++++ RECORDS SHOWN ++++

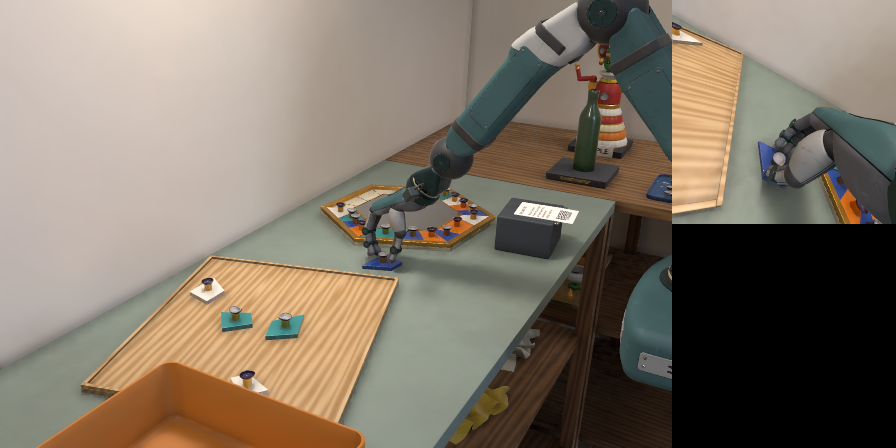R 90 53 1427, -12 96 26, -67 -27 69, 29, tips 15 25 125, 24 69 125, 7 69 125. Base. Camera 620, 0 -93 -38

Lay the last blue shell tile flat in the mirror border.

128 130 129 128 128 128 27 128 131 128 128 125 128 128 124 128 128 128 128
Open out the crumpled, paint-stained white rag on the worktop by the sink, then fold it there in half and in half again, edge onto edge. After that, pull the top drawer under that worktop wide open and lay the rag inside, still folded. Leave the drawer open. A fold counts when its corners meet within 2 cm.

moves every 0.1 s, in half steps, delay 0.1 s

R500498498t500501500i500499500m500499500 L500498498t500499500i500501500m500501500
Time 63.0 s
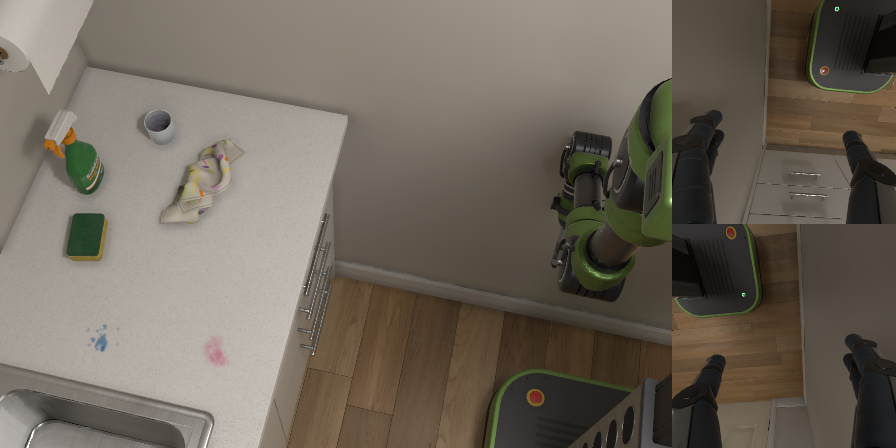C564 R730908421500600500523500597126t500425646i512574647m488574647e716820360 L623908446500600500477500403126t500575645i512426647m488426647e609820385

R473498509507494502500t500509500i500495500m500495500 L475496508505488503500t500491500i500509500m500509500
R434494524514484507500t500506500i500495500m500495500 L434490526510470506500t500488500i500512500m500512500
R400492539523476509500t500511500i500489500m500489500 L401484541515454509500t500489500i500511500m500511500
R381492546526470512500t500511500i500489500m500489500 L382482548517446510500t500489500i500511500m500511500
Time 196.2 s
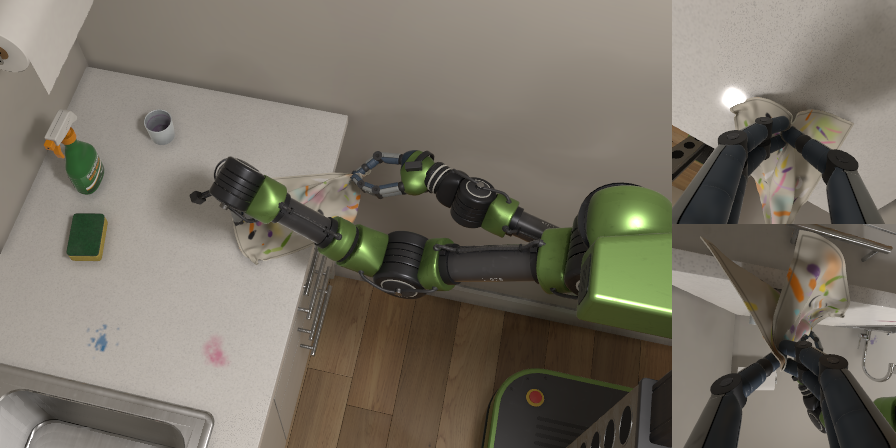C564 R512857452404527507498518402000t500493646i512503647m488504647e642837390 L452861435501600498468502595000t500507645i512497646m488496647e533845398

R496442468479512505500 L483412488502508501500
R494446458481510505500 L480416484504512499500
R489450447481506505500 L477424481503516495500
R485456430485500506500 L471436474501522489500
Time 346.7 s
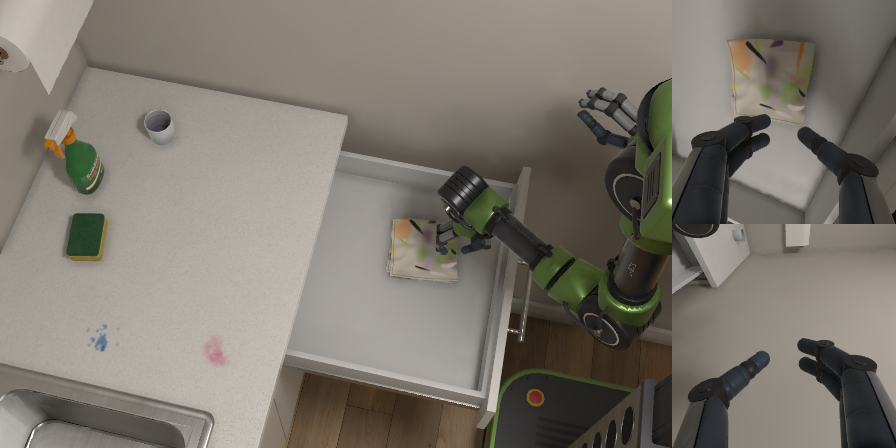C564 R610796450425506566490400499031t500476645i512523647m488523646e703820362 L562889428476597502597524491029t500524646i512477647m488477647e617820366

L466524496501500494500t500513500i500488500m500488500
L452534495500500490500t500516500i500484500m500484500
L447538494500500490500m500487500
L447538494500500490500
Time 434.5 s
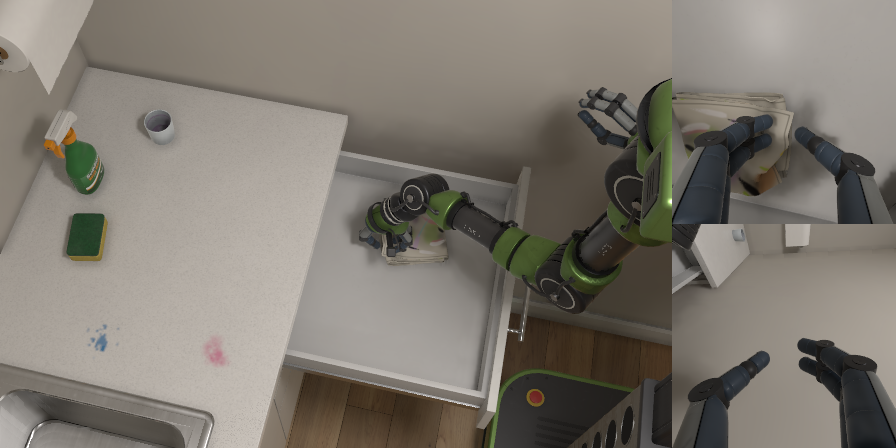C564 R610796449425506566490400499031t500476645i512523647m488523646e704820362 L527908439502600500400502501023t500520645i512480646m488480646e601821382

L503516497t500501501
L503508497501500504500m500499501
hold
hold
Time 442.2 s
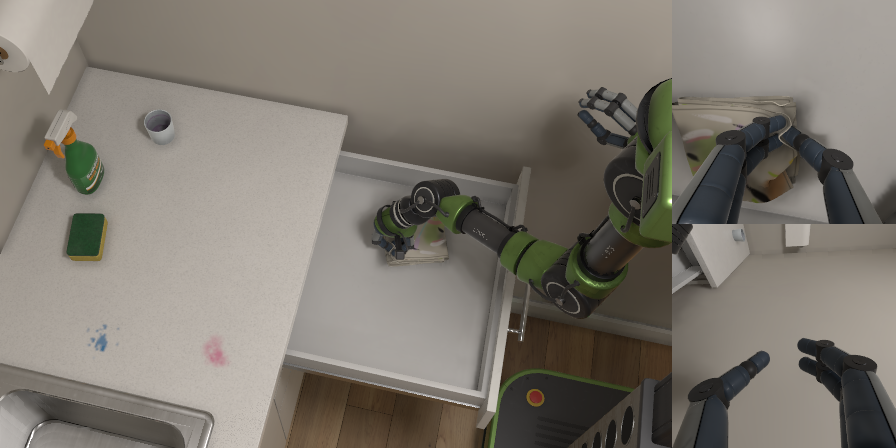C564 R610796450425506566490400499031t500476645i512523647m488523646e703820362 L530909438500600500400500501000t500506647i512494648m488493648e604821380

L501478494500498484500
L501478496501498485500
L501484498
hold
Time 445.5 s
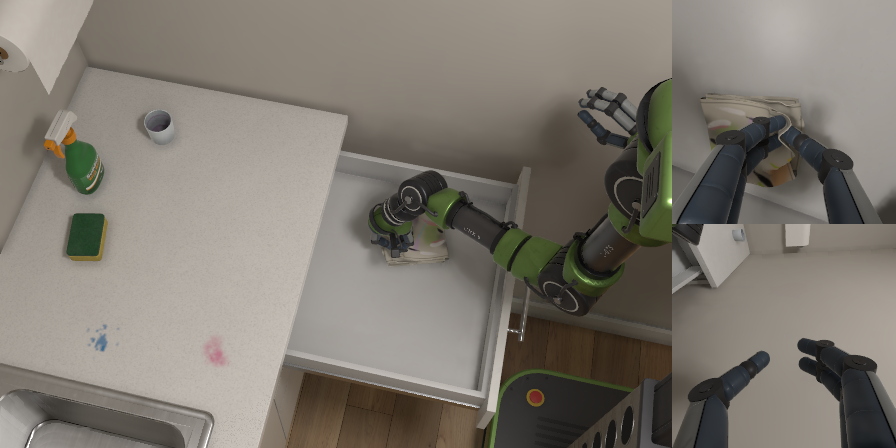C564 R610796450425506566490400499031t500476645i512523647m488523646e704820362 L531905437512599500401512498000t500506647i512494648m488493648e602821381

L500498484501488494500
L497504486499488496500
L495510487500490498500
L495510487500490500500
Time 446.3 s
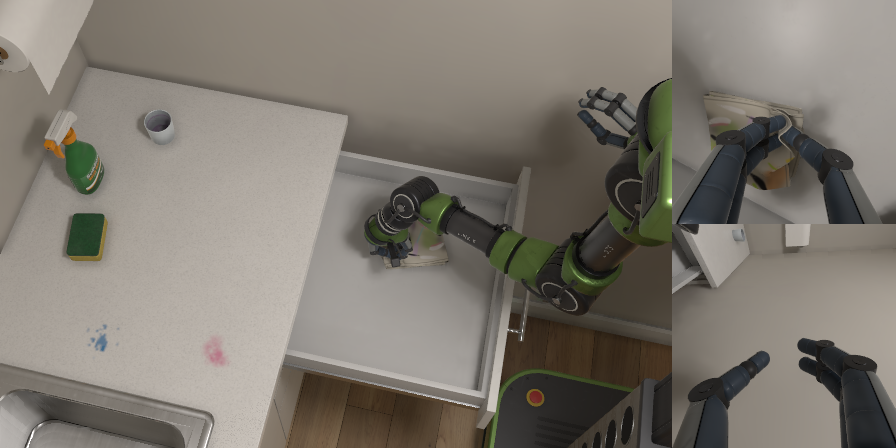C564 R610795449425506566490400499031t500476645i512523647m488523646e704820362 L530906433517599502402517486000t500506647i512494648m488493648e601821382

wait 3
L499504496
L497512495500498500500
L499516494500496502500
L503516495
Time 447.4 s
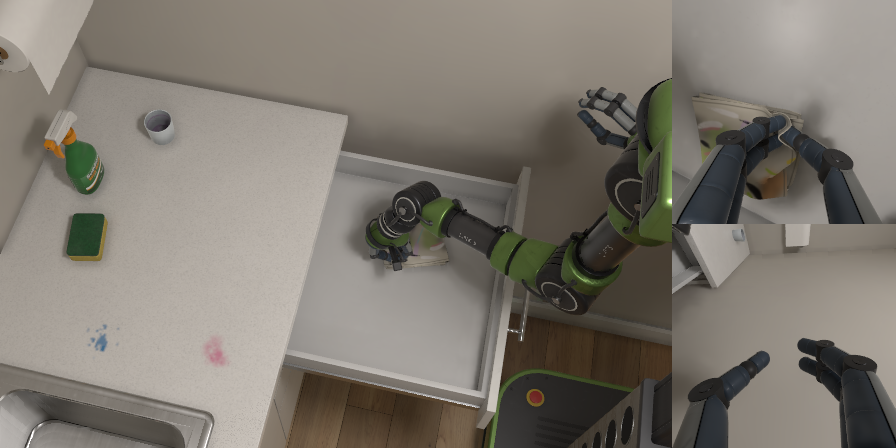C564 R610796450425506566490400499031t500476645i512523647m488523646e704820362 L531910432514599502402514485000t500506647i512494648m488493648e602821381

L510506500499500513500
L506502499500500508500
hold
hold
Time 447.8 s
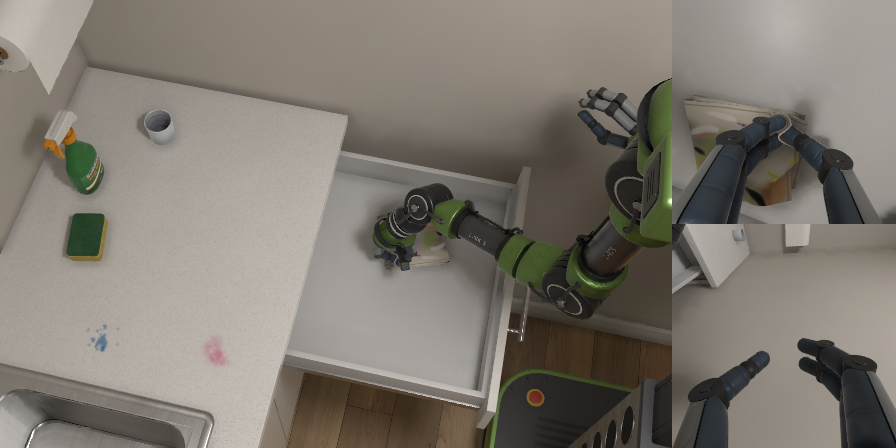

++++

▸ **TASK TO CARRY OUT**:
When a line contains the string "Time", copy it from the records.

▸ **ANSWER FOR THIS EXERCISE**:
Time 63.0 s
Time 196.2 s
Time 346.7 s
Time 434.5 s
Time 442.2 s
Time 445.5 s
Time 446.3 s
Time 447.4 s
Time 447.8 s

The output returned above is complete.